Re: Excessive network latency when using Realtek R8168/R8111 et al NIC

From: Sebastian Andrzej Siewior <bigeasy@linutronix.de>
To: Rod Webster <rod@vmn.com.au>
Cc: linux-rt-users@vger.kernel.org, Marcelo Tosatti <mtosatti@redhat.com>
Subject: Re: Excessive network latency when using Realtek R8168/R8111 et al NIC
Date: Fri, 19 May 2023 10:37:45 +0200	[thread overview]
Message-ID: <20230519083745.AB0-5kD9@linutronix.de> (raw)
In-Reply-To: <CANV1gkfsAfDt76=STFrekQA4M6sfVKyq7bujA=Tu+S6k+EGYcg@mail.gmail.com>

On 2023-05-18 20:15:20 [+1000], Rod Webster wrote:
> Sebastian,
Hi Rod,

> I have cc'd Marcelo here as he has offered to help.
> 
> I am attaching the last 1000 lines or so of our trace (I hope
> attachments are allowed)
> 
> Our bash script to terminate the trace was called PacketErrorTest. It
> loops until the hardware reports a packet error.
> The script contains:
> #!/usr/bin/bash
> stat=0
> while (($stat < 1))
> do
> stat=`halcmd getp hm2_7i96s.0.packet-error-total`
> done
> trace-cmd stop
> 
> I must say we have no idea what we are looking at but can't see
> anything obvious to a layperson.
> Please advise next steps

I don't see much wrong here. Maybe the trace isn't long enough.
However what I saw is that your networking interrupt isn't threaded and
then all networking is outsourced to ksoftirqrd which might get less
processing time if there is much going on.
It would help if you enable NAPI threads: As root, please do

	echo 1 > /sys/class/net/enp2s0/threaded

This will spawn a few threads named "napi/enp2s0-$napi_id. The
actual number of threads depends on the number of NAPI instances
(usually queues) used by the driver.
Once you identified them, please pin them the right CPU and adjust the
priority:
	taskset -pc 2 $pid
	chrt -p -f 50 $pid

The taskset command will pin the NAPI thread to CPU2. This is what I see
in your trace where the interrupt is active.

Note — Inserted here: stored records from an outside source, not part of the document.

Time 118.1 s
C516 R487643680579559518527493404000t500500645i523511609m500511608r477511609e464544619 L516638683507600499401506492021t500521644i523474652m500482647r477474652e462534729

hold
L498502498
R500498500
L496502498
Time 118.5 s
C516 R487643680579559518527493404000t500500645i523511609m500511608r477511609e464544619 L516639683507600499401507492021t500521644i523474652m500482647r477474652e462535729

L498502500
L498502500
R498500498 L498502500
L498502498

It is good to have them
(the interrupt and the interrupt thread or the NAPI thread in your
case) running on the same CPU. The chrt will adjust the priority of the
thread from SCHED_OTHER to a SCHED_FIFO priority 50.

By default all interrupt threads run at priority 50 (middle priority).
They get preferred over all tasks with lower priority including
SCHED_OTHER tasks. SCHED_OTHER (the default scheduling class) tasks get
preempted once they used their time slice so that they don't lock up the
system. This isn't the case with SCHED_FIFO.

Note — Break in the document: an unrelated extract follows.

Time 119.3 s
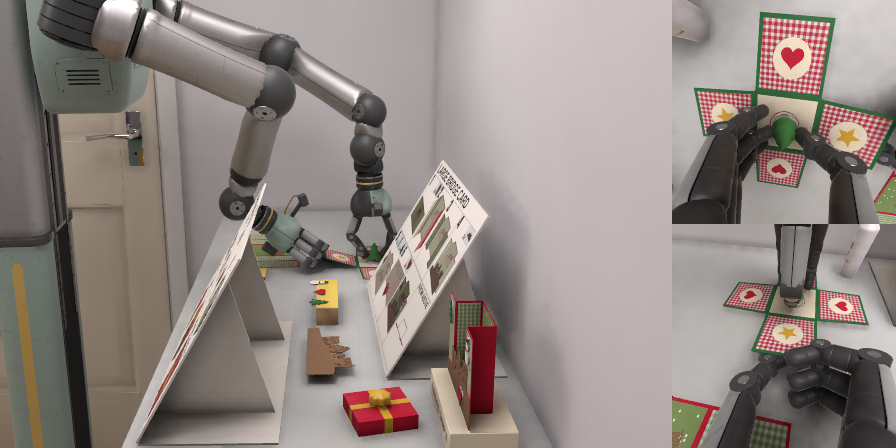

This realtek/r8169 driver is not using interrupts threads in your
configuration. While I don't see any API breakage I am rethinking the
whole softirq concept and moving to NAPI threads might not be that bad.
Be aware that _now_ you don't have any "overloading" concept. I.e. what
should be done if the system is receiving a lot of packages that it
didn't ask for (say ping flood or so). Before this change, the NAPI
would hand over to ksoftirqd running at SCHED_OTHER so it would be
balanced with other tasks within the system.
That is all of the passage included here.